If you have hundreds of workflows it can be quite a daunting task to locate the offending one. So how can the workflows be identified? Query the database. You can use the following query to get you going:


select distinct name fromworkflow
where rules like '%custom_attributename%'
and deletionstatecode = 0
and statecode = 1
and primaryentity = 112



One thing to be cautious of is that there may also be active workflow instances that reference the field that you are removing and CRM does not (in my experience) prevent the attribute from being removed on account of an active worklow instance. Only published workflow definitions that reference a particular attribute will be prevent that attribute from being deleted. This means that you should take into consideration the impact that deleting an attribute will have on active workflows that might be running. If you do so and there is an active workflow instance, you can expect to see something like the following appear in your workflow:

A similar "invalid condition" will be shown in any unpublished/draft workflow definitions that reference the deleted field.

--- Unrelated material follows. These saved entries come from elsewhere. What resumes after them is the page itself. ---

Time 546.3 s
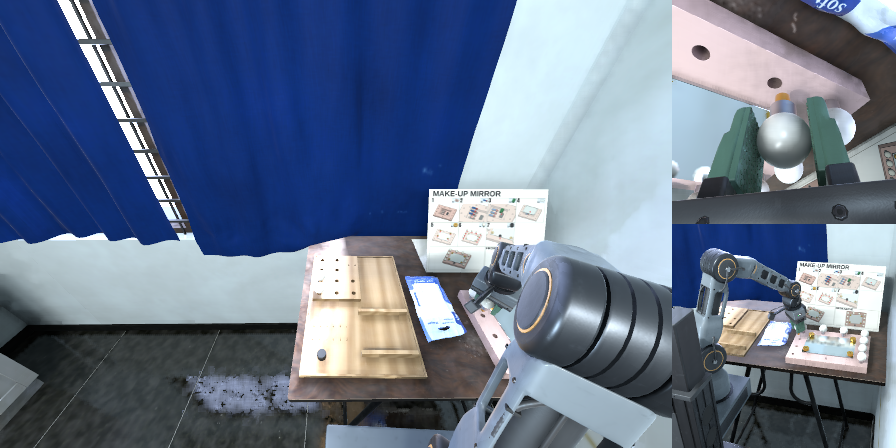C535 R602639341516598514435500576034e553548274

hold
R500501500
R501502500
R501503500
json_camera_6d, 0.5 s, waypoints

To help prevent such a scenario from occurring, you can also query the database to discover workflow instances of the published workflow definition that you identified in the above query:


select statuscode from AsyncOperation
where Name like 'name of workflow'
and statuscode in (0,10,20,21)

As perhaps a better alternative, you can also use the CRM Advanced Find to query these records and take the appropriate action:


Removing Artifacts

Over time as you go about using and configuring your CRM solution it is likely that you will replace an older design with a newer design to facilitate some business process. This may come about for a variety of reasons:

·        New features in a newer version CRM that allow you to go about solving the problem in a more efficient, direct way
·        Budget constraints that restricted the original design – perhaps there is now budget to purchase a 3rd party solution to replace an interim solution that was put in place
·        Lessons learned – both in terms of technology, experience gained from other implementations, or feedback from end users who decide that the solution needs tweaking

Whatever the reason, it's important to keep the solution clean. By this I mean removing the "artifacts" that may build up as part of this natural evolution of configuring CRM within an organization. Leaving in attributes that are no longer in use is not good practice for a number of reasons, some of which are:

·        Over time it can lead to confusion when trying to understand how a particular part of the application works. Keeping the system nice and clean is good in and of itself but also saves time in the long run by not having to spend time trying to separate between the wheat and the chaff
·        Although you may have cutover to the newer functionality it's possible that there are old reports or the like that still reference the old artifacts. If you remove these attributes the reports will fail the next time they run, however it is better to have a report fail noisily (of course expectations should be set) so it can be addressed, than continue to function and return wrong and/or misleading information
·        Performance – This one is fairly obvious. To keep the system running at optimum levels it is always advisable to keep them as lean and mean as possible.
       

Of course, removing artifacts doesn't have to be performed as part of the cutover to the new functionality. In many circumstances it may be prudent to wait a day or two, or even a week or two after a cutover event. For example, it may be possible that data was converted as part of the cutover event, but perhaps certain data got missed or skipped over (of course, this never happens when working with Sentri!) – having the artifact data available can allow you to correct the data quickly. Alternatively, it might be possible that for whatever reason you need to rollback to the previous functionality and of course having the old attributes along with the accompanying old data makes this that much easier to do. In short, it is recommended to create a follow up task pending a cutover event to remove artifacts from the system at a not too distant time in the future.